The Fifth Circuit has seventeen active members, which means that at least nine members voted to rehear the case. There are decent odds that if nine members vote to rehear the case, then nine members will vote to reverse the panel opinion, but those sorts of predictions are tough to make. And as often happens on the Fifth Circuit, the en banc court may fracture, and there will be a judgment, but not a single controlling opinion. One judge usually simply concurs in judgment, making a majority even tougher to cobble together.
After the court granted rehearing, Judge Southwick issued an unusual opinion: he dissented from the grant of rehearing en banc.
A prompt, final resolution of this case is in the legitimate interests of all parties, whatever lesser interests of either side of the litigation might be served by the delay of en banc in this court. It is, I believe, also in the country's best interest that additional, necessarily inconclusive, inferior-court determinations not delay the Supreme Court's reclaiming this case. I therefore respectfully dissent from the grant of rehearing en banc.
We all know what a dissental is. There is also a disgrantle, as Judge VanDyke explained: a dissent from the grant of rehearing en banc. My colleague Eugene Volokh described the disgrantle as a "nonce word," which is a "on one specific occasion or in one specific text or writer's works." Well, I'm using disgrantle here.
I searched the Fifth Circuit database for the phrase "dissenting from the grant of rehearing en banc." No other hits came up. I know of at least one instance in which this mechanism was used. Way back in 2008, Judge Smith dissented from the grant of rehearing en banc, though he styled his opinion as just a dissent: United States v. Seale, 550 F.3d 377 (5th Cir. 2008). I'm sure there are other such cases, but they are rare.
I am aware of one case where four members of the Supreme Court dissented from the grant of certiorari: American Tradition Partnership v. Bullock (2012)
I also want to flag Judge Ho's brief concurrence in W.M.M.:
Our colleague opposes rehearing en banc on grounds of delay. But the burden of any delay falls on the Government. And the Government asked for rehearing en banc, rather than seek certiorari in the Supreme Court. Perhaps we could have minimized delay by declaring last year in United States v. Abbott, 110 F.4th 700 (5th Cir. 2024), that the Judiciary has no business telling the Executive that it can't treat incursions of illegal aliens as an invasion. [FN1] But we are where we are. The issue is obviously compelling. I concur in the grant of rehearing en banc.
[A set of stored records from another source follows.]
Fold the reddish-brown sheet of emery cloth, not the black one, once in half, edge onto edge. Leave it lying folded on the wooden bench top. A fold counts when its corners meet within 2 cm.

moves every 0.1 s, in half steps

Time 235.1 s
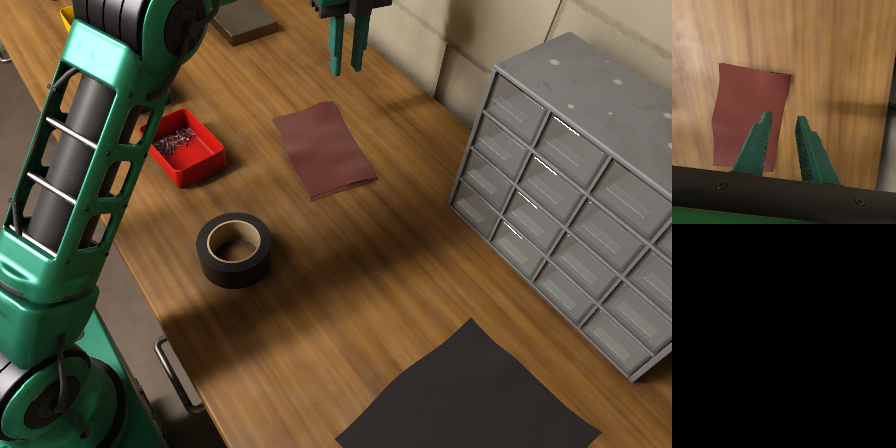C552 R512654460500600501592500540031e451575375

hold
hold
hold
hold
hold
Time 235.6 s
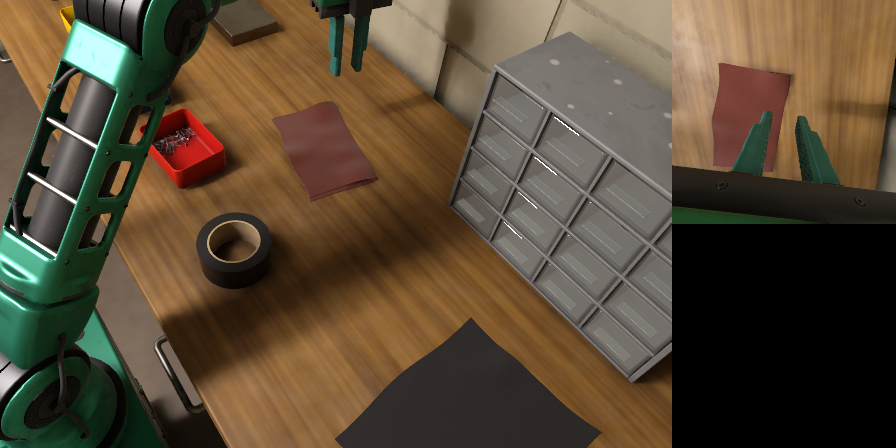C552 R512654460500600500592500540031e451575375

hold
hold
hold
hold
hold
FN1: As the Government points out in its petition for rehearing en banc, "[t]he border crisis grew so dire that Texas invoked the constitutional promise that the federal government 'shall protect each of [the States] against Invasion.'" Pet'n for Reh'g En Banc 4, W.M.M. v. Trump, No. 25-10534 (5th Cir. Sep. 22, 2025) (quoting U.S. Const. art. IV, § 4, and citing Letter from Governor Abbott to President Biden 1-3 (Nov. 16, 2022)) (cleaned up).
Well before Trump came into office, Judge Ho opined that determinations under the Invasion Clause were not justiciable. (See Rob Natelson's post on this opinion.) Judge Ho was well ahead of the curve. If Judge Ho was right, then W.M.M. becomes a much easier case. Ho's view did not receive any other votes in 2024. And I was surprised that Judge Oldham's dissent in W.M.M. did not cite Ho's concurrence. We will see what happens on the en banc court this time around.